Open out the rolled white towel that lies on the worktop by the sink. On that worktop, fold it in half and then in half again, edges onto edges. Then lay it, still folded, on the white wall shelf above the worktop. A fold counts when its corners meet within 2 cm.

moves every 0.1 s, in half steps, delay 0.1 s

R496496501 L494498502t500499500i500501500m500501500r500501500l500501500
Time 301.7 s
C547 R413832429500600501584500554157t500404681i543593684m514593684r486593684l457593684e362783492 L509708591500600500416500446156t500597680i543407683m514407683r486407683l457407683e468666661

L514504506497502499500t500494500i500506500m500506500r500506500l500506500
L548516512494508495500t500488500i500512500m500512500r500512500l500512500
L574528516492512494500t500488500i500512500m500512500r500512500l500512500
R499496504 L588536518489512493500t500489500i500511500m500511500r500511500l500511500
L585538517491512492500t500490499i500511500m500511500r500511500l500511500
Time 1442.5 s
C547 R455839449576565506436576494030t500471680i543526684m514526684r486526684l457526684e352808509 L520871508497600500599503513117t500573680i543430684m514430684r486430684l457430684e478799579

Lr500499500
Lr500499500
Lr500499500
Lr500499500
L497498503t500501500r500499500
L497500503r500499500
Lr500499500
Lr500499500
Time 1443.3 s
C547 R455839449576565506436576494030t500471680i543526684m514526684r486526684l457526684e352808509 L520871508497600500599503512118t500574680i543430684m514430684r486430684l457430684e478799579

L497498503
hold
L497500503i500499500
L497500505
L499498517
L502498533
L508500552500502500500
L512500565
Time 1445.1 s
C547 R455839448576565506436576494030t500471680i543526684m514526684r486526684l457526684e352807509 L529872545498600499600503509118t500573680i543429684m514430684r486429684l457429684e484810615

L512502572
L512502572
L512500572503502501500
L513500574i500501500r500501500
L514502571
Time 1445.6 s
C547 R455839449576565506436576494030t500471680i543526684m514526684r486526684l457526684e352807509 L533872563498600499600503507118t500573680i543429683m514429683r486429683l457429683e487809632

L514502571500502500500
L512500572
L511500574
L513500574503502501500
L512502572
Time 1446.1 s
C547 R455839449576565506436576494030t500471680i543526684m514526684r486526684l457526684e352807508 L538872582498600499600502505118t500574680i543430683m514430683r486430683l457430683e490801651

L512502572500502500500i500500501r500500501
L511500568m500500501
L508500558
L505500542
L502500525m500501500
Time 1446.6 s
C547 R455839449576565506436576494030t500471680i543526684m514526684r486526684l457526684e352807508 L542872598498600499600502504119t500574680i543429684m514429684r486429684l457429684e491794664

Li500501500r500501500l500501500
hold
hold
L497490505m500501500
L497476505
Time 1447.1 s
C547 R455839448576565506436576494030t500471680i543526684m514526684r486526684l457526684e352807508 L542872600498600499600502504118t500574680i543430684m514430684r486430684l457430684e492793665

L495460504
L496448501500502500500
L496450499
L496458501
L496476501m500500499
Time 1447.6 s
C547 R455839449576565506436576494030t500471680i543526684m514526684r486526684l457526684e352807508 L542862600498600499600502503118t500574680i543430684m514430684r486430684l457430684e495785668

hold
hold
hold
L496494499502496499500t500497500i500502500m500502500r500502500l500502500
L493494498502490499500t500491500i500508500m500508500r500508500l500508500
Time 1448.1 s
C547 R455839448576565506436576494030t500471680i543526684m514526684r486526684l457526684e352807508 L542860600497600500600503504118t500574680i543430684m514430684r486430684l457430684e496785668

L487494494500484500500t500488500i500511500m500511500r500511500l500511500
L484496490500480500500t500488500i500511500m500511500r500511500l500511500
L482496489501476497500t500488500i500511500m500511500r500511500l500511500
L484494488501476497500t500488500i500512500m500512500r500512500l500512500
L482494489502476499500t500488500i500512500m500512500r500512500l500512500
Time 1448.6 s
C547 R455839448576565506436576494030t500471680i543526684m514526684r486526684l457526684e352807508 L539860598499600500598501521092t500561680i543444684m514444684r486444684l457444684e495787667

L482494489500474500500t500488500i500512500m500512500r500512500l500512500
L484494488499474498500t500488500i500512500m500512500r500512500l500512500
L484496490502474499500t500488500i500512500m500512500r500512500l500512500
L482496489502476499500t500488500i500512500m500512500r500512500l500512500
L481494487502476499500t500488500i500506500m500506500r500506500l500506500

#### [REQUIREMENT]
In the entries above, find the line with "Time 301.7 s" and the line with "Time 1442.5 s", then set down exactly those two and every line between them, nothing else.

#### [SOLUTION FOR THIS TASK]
Time 301.7 s
C547 R413832429500600501584500554157t500404681i543593684m514593684r486593684l457593684e362783492 L509708591500600500416500446156t500597680i543407683m514407683r486407683l457407683e468666661

L514504506497502499500t500494500i500506500m500506500r500506500l500506500
L548516512494508495500t500488500i500512500m500512500r500512500l500512500
L574528516492512494500t500488500i500512500m500512500r500512500l500512500
R499496504 L588536518489512493500t500489500i500511500m500511500r500511500l500511500
L585538517491512492500t500490499i500511500m500511500r500511500l500511500
Time 1442.5 s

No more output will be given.